When it comes to managing data, there is often a difference between what should happen and what can happen. That space between should and can is often challenging, forcing data professionals to balance risk with business value. A couple of common examples:
“There should not be any sales transactions without a valid customer, but because the OLTP system doesn’t use foreign keys, it could theoretically happen.”
“Location IDs should be less than 20 characters, but those aren’t curated so they could exceed 20 characters.”
“This list of product IDs from System A should match those in System B, but because they are entered manually it is possible to have a few typos.”
“This data warehouse should only contain data loaded as part of our verified ETL process, but since our entire data team has read-write permission on the data warehouse database, it’s possible that manual data imports or transformations can be done.”
“This field in the source system should always contain a date, but the data type is set to ASCII text so it might be possible to find other data in there.”
“The front-end application should validate user input, but since it’s a vendor application we don’t know for certain that it does.”
Managing data and the processes that move data from one system to another requires careful attention to the data safeguards and the things that can happen during input, storage, and movement. As a consultant, I spend a lot of time in design sessions with clients, discussing where data comes from, how (if at all) it is curated in those source systems, and what protections should be built into the process to ensure data integrity.
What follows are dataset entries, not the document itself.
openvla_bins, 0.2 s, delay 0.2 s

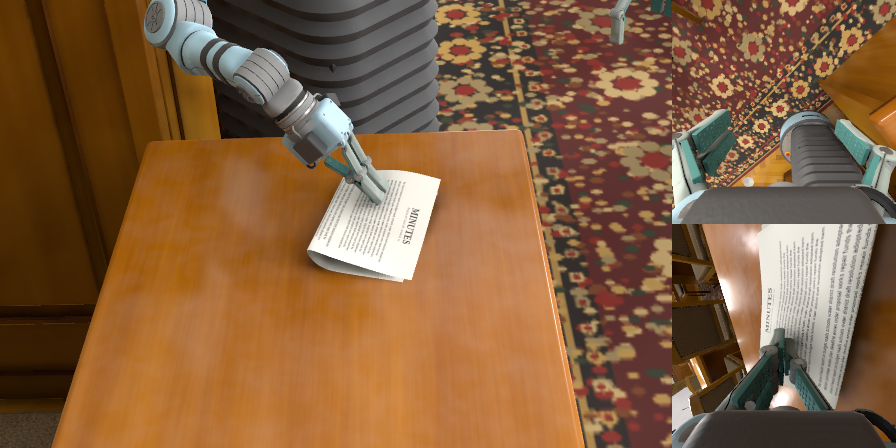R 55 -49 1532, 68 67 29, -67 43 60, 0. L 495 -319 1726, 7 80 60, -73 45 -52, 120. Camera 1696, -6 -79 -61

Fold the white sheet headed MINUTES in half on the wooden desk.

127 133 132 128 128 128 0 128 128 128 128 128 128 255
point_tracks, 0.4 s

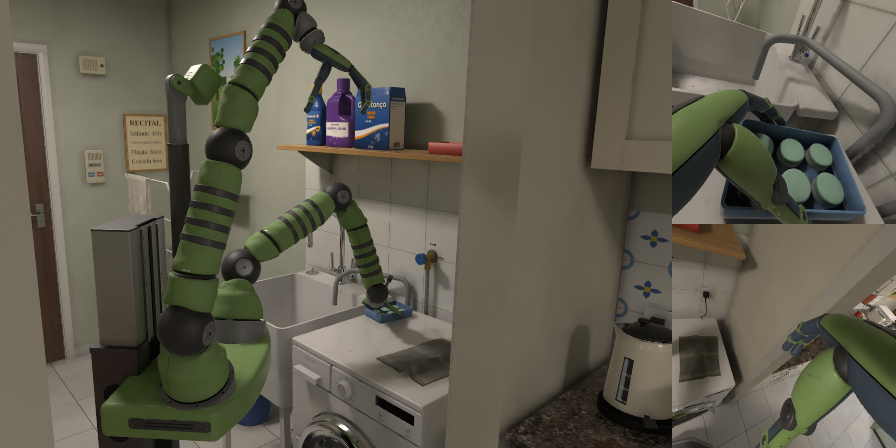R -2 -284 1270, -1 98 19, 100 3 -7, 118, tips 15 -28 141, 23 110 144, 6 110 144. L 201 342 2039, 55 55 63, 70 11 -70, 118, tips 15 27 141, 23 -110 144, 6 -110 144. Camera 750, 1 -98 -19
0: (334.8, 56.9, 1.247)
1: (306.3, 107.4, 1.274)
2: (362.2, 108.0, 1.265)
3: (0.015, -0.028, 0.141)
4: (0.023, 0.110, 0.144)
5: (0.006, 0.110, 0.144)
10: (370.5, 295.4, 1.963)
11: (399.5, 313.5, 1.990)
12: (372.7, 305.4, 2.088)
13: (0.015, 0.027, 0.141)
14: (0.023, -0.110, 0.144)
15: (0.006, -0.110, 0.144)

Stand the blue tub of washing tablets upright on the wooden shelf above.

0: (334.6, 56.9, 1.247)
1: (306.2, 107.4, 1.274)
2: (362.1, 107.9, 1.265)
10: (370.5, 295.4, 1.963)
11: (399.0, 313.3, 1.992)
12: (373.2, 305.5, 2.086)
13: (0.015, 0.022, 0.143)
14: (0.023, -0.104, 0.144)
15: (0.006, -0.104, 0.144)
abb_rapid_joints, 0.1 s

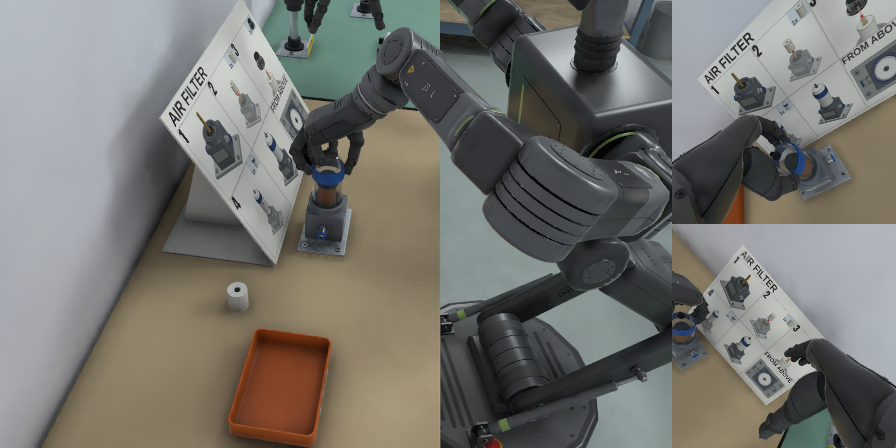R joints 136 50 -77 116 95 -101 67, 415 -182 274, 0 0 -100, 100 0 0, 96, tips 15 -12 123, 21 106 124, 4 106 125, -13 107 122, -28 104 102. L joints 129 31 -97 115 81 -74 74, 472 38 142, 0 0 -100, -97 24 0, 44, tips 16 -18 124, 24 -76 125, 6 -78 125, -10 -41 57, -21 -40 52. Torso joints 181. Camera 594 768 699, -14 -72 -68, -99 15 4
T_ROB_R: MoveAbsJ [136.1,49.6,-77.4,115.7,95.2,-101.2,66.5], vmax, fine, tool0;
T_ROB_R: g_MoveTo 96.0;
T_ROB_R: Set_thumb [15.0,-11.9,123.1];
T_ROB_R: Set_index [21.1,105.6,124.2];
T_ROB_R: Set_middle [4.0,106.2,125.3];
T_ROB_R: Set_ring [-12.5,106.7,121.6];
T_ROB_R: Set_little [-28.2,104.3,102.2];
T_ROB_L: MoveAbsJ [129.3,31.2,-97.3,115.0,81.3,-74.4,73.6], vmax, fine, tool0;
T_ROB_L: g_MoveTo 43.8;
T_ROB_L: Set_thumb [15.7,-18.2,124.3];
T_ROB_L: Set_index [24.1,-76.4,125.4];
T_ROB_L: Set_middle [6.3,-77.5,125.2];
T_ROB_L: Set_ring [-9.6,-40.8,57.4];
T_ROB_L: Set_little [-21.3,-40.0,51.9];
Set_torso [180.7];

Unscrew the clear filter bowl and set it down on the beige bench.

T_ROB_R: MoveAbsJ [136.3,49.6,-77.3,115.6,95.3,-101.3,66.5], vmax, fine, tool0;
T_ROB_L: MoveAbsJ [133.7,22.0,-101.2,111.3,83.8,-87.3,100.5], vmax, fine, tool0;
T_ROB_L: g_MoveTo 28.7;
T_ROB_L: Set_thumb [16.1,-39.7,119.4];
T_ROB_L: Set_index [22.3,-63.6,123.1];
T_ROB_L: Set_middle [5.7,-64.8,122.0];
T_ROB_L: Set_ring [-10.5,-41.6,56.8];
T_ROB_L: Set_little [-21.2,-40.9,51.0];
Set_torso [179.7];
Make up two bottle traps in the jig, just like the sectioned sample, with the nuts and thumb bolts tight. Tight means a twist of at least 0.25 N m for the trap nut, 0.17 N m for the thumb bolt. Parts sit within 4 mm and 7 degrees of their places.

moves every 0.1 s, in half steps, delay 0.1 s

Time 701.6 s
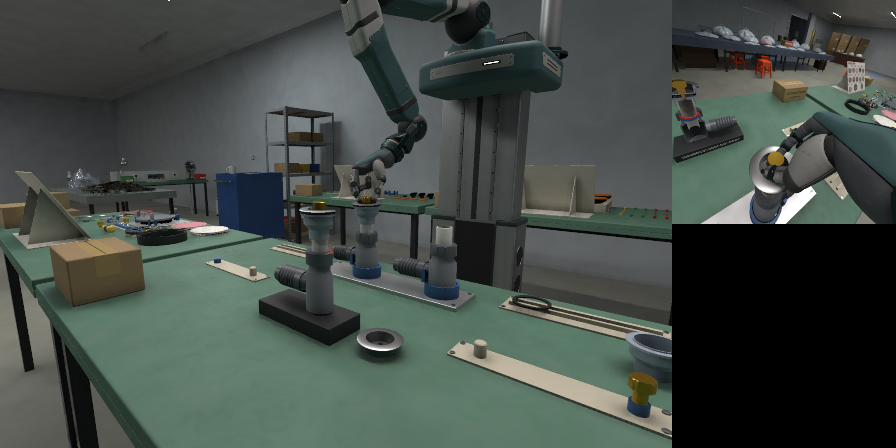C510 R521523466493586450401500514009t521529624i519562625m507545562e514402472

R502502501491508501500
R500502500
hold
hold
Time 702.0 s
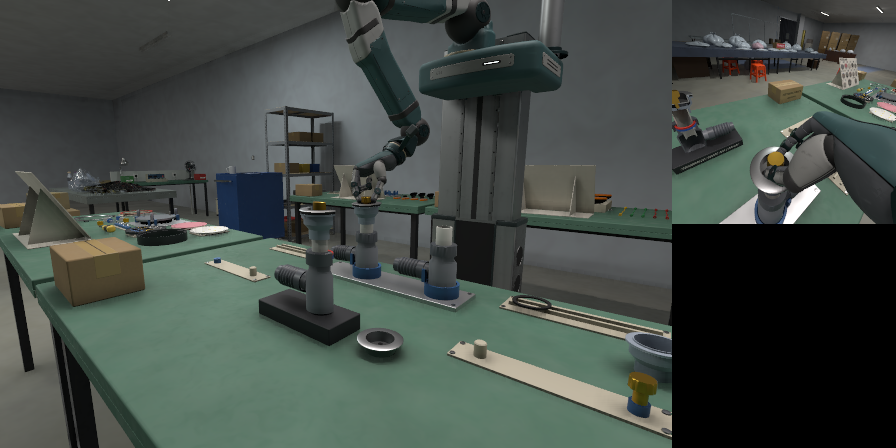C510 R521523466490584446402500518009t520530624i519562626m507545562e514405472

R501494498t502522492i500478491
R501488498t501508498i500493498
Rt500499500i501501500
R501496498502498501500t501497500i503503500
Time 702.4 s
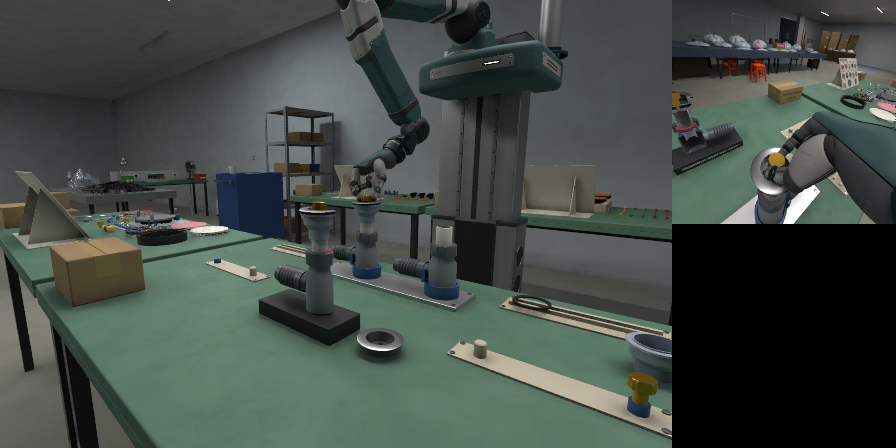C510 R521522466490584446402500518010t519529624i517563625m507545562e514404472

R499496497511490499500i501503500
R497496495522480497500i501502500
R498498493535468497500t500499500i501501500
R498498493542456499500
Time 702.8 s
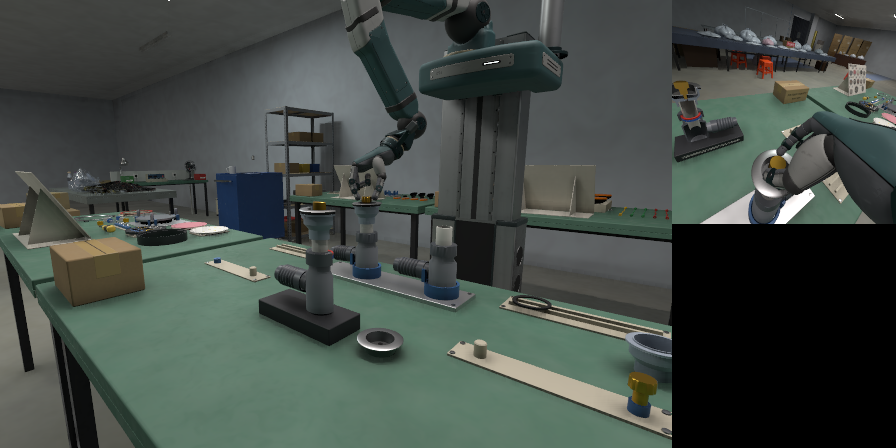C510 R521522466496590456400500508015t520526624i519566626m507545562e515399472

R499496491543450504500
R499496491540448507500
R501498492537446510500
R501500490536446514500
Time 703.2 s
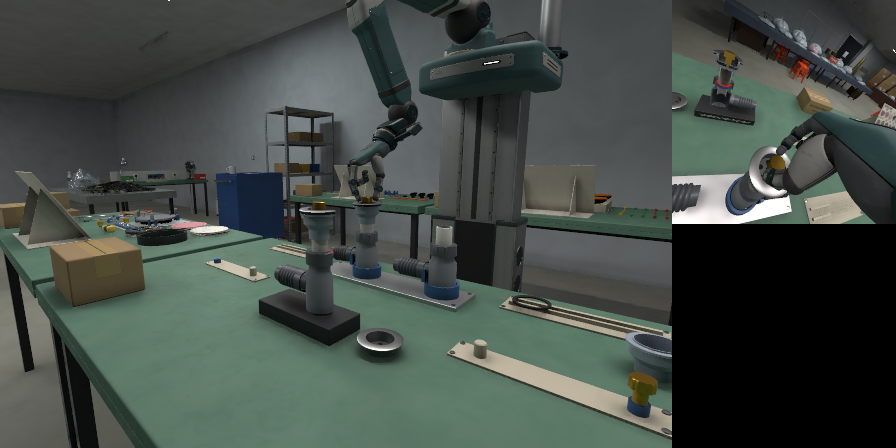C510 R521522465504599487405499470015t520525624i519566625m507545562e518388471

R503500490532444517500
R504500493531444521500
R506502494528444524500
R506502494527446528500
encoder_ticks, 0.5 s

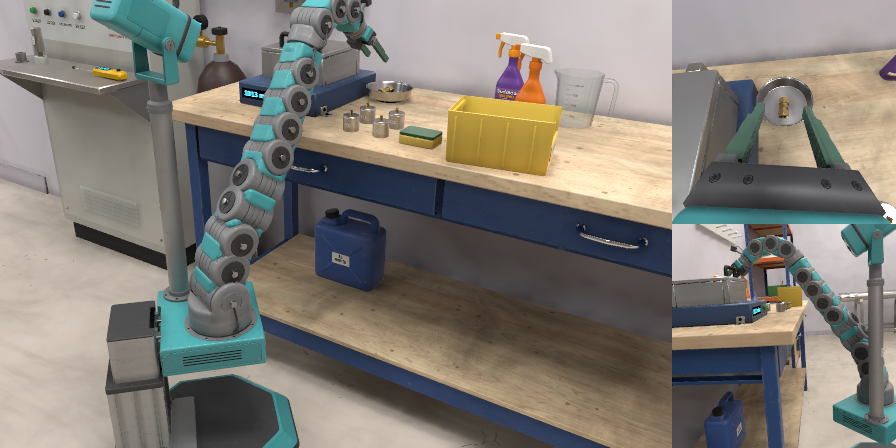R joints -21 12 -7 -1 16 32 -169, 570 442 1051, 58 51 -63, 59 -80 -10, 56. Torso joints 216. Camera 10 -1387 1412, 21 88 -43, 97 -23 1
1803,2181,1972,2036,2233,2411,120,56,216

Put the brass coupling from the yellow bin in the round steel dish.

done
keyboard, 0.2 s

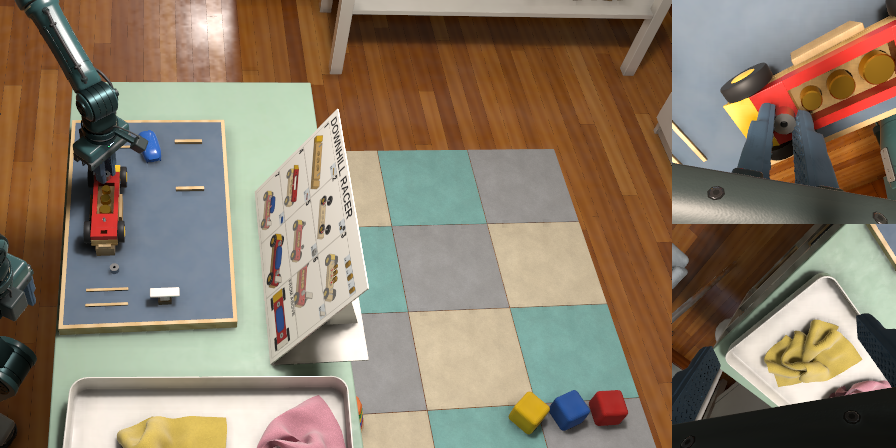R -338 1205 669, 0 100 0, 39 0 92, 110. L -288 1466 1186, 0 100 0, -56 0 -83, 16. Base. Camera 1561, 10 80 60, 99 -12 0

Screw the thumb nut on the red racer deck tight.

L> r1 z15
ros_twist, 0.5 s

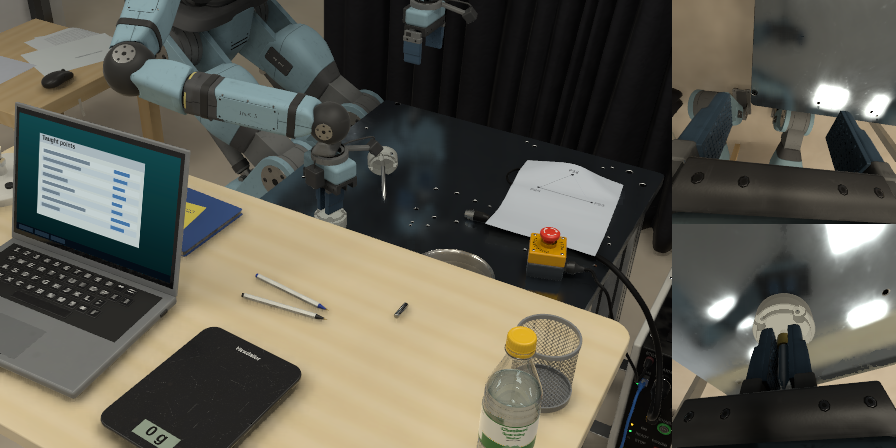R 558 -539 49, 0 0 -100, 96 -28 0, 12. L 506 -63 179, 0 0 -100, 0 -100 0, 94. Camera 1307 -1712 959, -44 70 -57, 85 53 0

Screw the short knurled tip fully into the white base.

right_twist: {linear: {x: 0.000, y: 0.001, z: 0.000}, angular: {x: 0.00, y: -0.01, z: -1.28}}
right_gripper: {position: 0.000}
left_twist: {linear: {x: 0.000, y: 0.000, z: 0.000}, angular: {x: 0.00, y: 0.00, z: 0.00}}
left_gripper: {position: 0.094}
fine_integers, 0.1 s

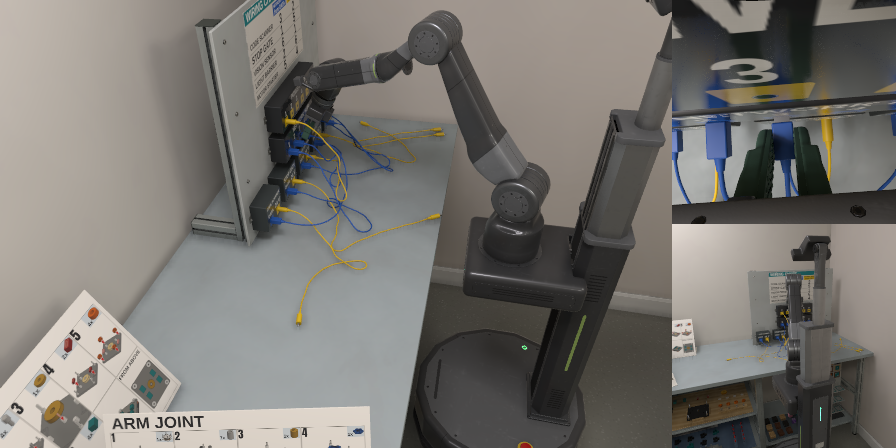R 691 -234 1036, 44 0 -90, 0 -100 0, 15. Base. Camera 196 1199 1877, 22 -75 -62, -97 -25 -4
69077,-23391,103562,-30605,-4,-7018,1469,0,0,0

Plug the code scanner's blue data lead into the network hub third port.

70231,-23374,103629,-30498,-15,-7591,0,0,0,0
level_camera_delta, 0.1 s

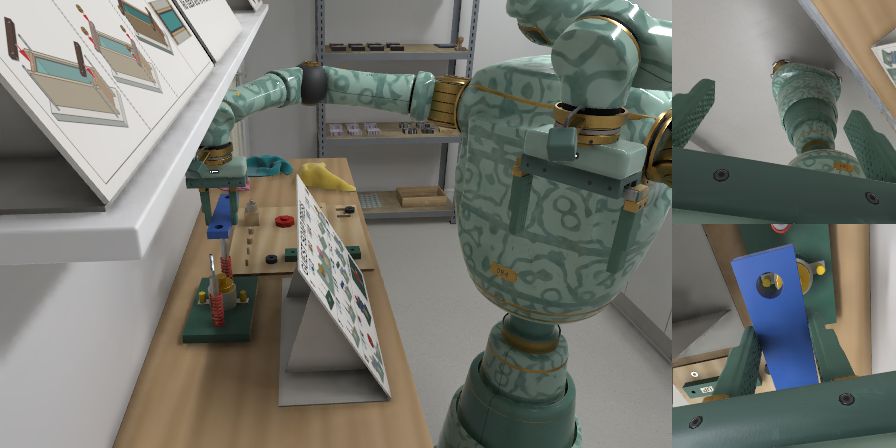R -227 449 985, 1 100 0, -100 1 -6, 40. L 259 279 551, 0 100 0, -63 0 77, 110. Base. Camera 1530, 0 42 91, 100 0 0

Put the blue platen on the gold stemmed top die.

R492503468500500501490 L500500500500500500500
In that role, I’ve had this conversation, almost verbatim, on dozens of occasions:
Me: “Is it possible that <data entity> might not actually be <some data attribute>?”
Client: “No, that should never happen.”
Me: “I understand that it shouldn’t. But could it?”
Client (after a long silence): “Well…. maybe.”
Building robust systems requires planning not just for what should happen, but for what could happen. Source systems may not include referential integrity to avoid situations that are impossible in business but technically possible inside the data store. Fields that appear to store one type of data might be structured as a more generic type, such as text. Data that should be in curated lists can sometimes contain unvalidated user input. None of these things should happen, but they do. When designing a data model or ETL process, be sure that you’re asking questions about what protections in place to make sure that the things that shouldn’t happen, don’t.